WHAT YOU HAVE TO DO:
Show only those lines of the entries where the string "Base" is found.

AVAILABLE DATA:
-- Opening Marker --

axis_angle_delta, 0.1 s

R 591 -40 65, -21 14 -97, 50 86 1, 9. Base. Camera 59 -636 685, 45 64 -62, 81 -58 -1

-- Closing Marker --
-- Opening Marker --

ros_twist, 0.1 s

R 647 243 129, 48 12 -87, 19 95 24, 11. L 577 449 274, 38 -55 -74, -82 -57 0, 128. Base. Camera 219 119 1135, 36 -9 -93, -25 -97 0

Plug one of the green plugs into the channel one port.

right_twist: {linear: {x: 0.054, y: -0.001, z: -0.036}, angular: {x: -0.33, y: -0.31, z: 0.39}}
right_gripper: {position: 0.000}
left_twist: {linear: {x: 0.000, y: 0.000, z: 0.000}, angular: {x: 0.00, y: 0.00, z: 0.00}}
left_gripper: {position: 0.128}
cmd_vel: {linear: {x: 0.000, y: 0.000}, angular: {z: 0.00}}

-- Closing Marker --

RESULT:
R 591 -40 65, -21 14 -97, 50 86 1, 9. Base. Camera 59 -636 685, 45 64 -62, 81 -58 -1
R 647 243 129, 48 12 -87, 19 95 24, 11. L 577 449 274, 38 -55 -74, -82 -57 0, 128. Base. Camera 219 119 1135, 36 -9 -93, -25 -97 0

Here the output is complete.